I am new to working with huge data sets in R. So I appreciate any help I have 20 years of data, and for each year three .csv files, each file size is about 3 GB I tried function list.files() to store the names of files in a vector and now I know theoretically I need to loop along this vector to read the files and generate integrals one by one and also combine the files. But i don't know how I can loop along and combine my data sets or run different models!!!! Constantly i get error "Error: cannot allocate vector of size 3.4 Gb" or "Memory is exhausted, reached the limit"!!!!!!! I would be thankful if anybody could guide me.

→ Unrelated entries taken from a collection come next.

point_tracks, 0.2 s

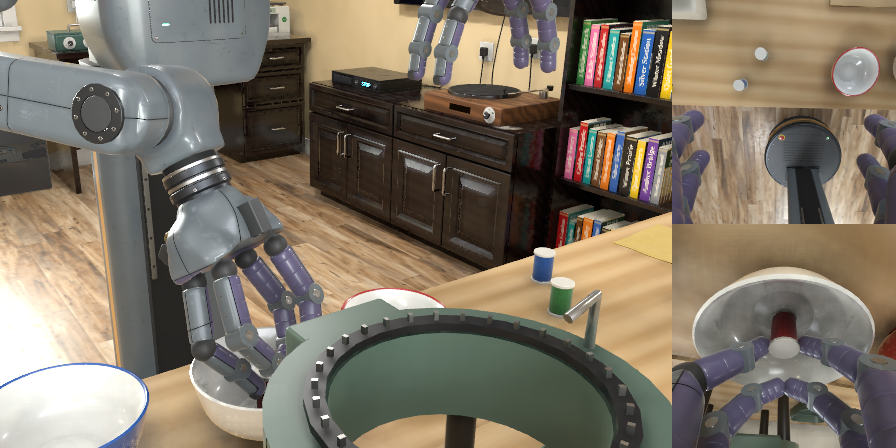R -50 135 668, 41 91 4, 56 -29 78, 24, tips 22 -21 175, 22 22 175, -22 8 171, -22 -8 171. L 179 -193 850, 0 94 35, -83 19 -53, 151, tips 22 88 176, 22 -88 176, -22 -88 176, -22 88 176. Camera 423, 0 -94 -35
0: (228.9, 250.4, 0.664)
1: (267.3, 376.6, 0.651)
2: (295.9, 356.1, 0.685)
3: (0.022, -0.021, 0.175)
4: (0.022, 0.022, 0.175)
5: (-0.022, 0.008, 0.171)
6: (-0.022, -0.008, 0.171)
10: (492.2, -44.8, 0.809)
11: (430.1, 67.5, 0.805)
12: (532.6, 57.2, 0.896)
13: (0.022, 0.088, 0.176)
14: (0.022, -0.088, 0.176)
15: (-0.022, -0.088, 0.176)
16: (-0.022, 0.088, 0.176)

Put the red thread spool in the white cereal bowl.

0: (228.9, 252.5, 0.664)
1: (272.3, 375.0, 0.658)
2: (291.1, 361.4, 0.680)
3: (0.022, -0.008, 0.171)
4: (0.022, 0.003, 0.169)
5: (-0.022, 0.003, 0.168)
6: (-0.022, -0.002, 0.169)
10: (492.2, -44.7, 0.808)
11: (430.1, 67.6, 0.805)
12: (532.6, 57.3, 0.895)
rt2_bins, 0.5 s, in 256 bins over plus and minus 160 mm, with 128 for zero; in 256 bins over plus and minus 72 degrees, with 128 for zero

Best regards Sara
CodePudding user response:
you should make sure that your computer has enough RAM memory and storage to work with this amount of data. fread() is a very useful function to wrangle data fastly. Try it : https://www.rdocumentation.org/packages/data.table/versions/1.14.2/topics/fread.
If that doesn't work, then try spark. It's very fast, convenient and simple. You don't need to know it, just check this cheat sheet (https://ugoproto.github.io/ugo_r_doc/pdf/sparklyr.pdf). Best of luck!
CodePudding user response:
I'd suggest to do it with data.table. This is faster and more efficient in terms of memory than most other packages.
Here some links:
- data.table vs data.frame
- benchmark which compares different ways of handling large datasets
- data.table reference/description
In your case you could try something like:
library(data.table)
files = list.files("your_path")
df_final = data.table()
for (file in files) {
df_temp = fread(file)
### do all the mathematics you need, here just an example
df_temp[, Sum:=sum(last_bill, na.rm=TRUE), by=c("Product", "Year")]
df_final = rbind(df_final, df_temp)
}
rm(df_temp)